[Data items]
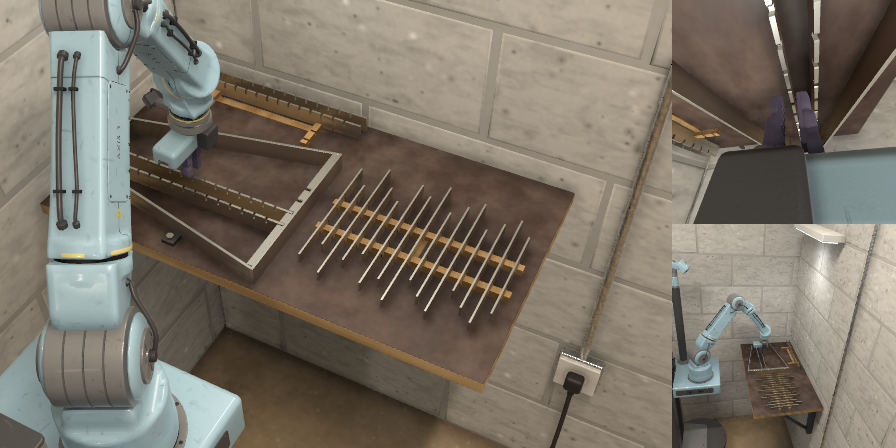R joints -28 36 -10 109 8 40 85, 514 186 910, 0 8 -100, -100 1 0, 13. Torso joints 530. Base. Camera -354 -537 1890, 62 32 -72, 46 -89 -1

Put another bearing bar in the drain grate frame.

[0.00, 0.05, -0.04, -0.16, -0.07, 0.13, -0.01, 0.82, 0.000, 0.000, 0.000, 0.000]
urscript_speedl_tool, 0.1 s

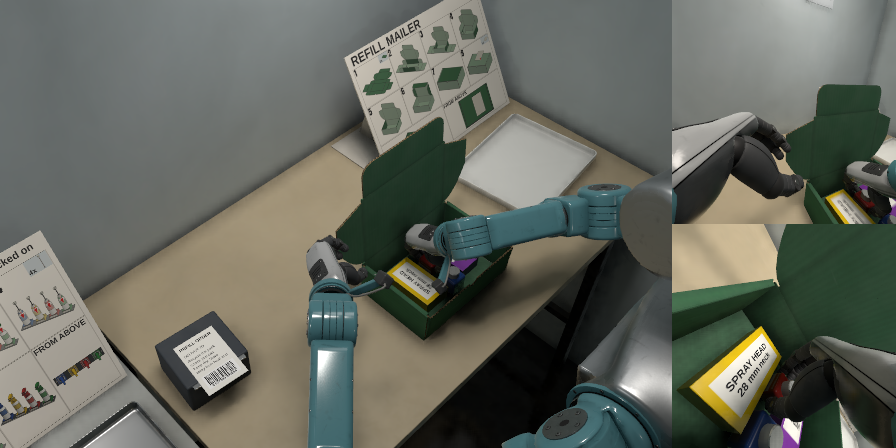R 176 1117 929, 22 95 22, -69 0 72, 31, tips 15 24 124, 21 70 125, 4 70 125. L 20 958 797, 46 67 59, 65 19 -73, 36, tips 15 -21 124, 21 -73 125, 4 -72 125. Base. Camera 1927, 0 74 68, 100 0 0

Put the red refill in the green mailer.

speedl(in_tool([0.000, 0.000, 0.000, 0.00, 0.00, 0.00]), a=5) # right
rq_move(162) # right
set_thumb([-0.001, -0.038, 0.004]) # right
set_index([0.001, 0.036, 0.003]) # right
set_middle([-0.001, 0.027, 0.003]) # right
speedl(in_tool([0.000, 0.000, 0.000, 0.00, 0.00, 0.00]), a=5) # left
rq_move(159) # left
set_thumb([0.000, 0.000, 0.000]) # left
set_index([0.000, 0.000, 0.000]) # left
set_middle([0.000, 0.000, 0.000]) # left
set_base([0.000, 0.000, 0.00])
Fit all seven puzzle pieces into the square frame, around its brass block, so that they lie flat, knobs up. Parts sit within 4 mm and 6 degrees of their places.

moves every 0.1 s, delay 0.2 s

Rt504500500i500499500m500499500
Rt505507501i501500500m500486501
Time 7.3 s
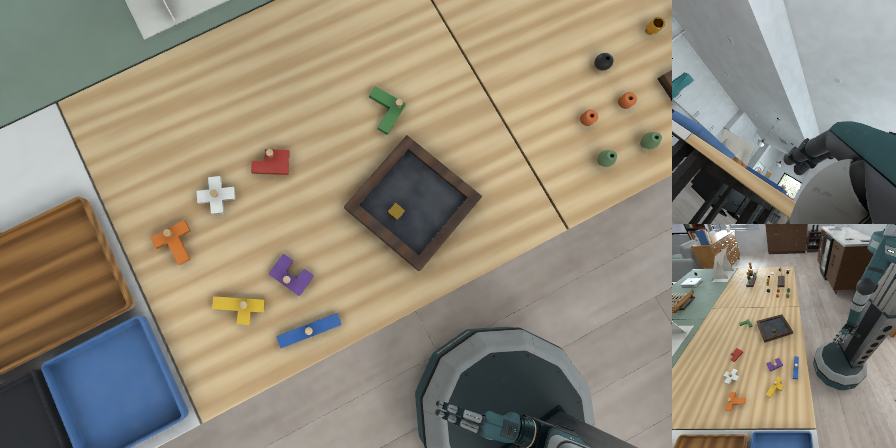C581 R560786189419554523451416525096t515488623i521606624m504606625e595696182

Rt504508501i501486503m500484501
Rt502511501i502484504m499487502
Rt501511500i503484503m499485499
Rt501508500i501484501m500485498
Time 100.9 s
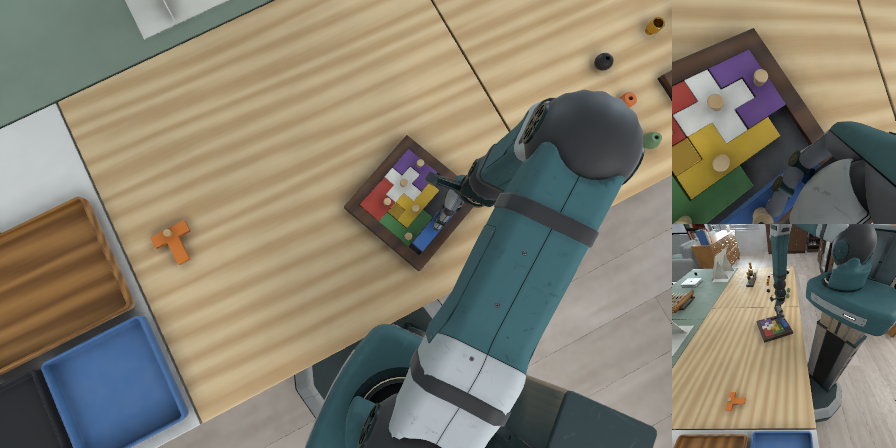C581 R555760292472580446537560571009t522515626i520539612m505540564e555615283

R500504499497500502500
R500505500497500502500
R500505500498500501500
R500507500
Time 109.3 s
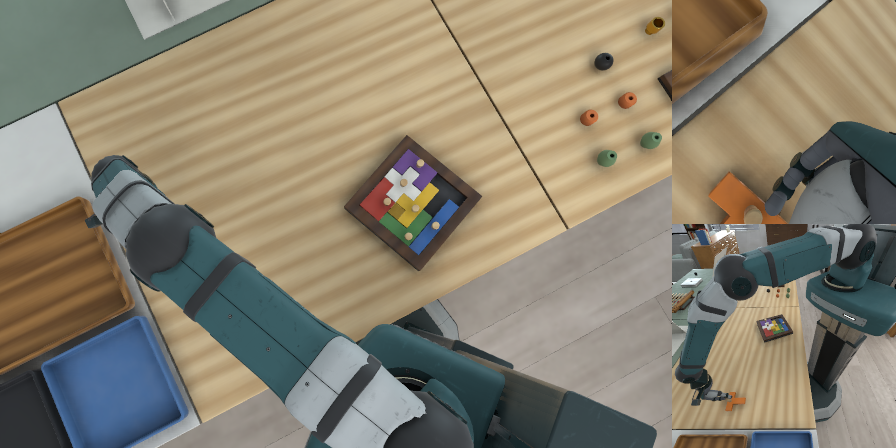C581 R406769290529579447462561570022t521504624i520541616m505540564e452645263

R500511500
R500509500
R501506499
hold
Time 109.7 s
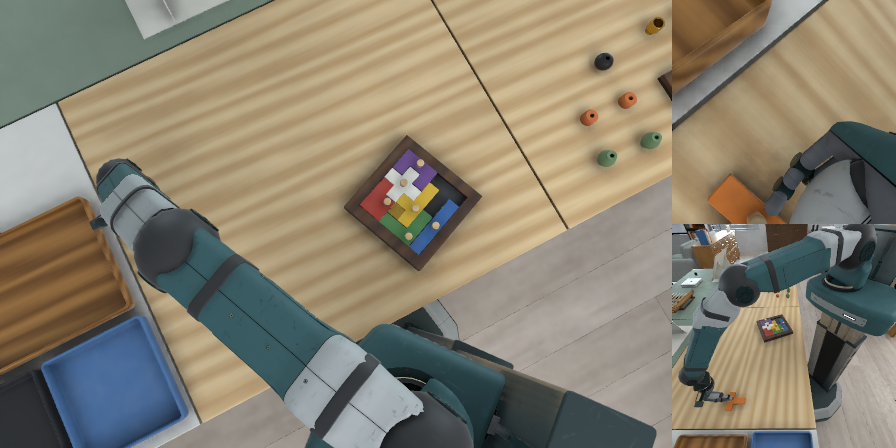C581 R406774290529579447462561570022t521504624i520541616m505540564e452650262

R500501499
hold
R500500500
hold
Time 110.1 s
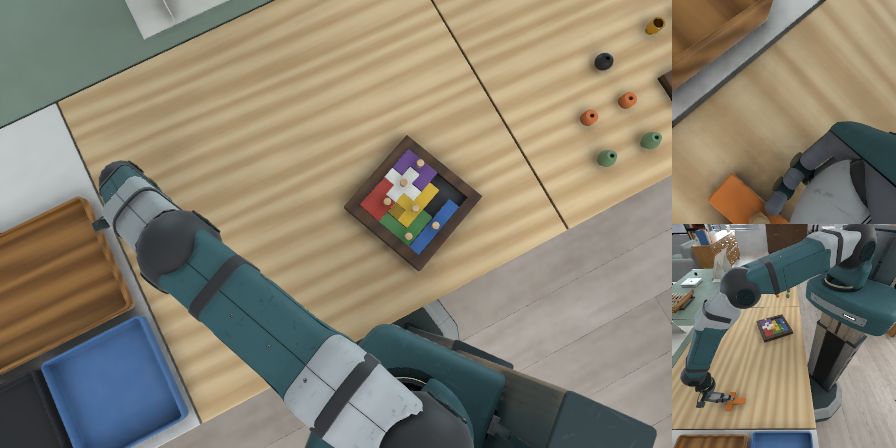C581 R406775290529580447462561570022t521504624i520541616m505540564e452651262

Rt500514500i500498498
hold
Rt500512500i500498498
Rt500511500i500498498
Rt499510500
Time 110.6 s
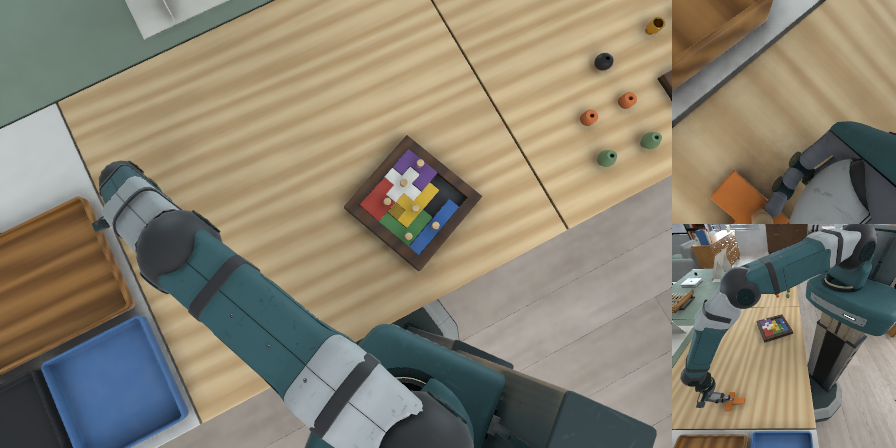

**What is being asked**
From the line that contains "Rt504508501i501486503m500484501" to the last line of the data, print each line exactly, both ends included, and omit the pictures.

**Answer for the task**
Rt504508501i501486503m500484501
Rt502511501i502484504m499487502
Rt501511500i503484503m499485499
Rt501508500i501484501m500485498
Time 100.9 s
C581 R555760292472580446537560571009t522515626i520539612m505540564e555615283

R500504499497500502500
R500505500497500502500
R500505500498500501500
R500507500
Time 109.3 s
C581 R406769290529579447462561570022t521504624i520541616m505540564e452645263

R500511500
R500509500
R501506499
hold
Time 109.7 s
C581 R406774290529579447462561570022t521504624i520541616m505540564e452650262

R500501499
hold
R500500500
hold
Time 110.1 s
C581 R406775290529580447462561570022t521504624i520541616m505540564e452651262

Rt500514500i500498498
hold
Rt500512500i500498498
Rt500511500i500498498
Rt499510500
Time 110.6 s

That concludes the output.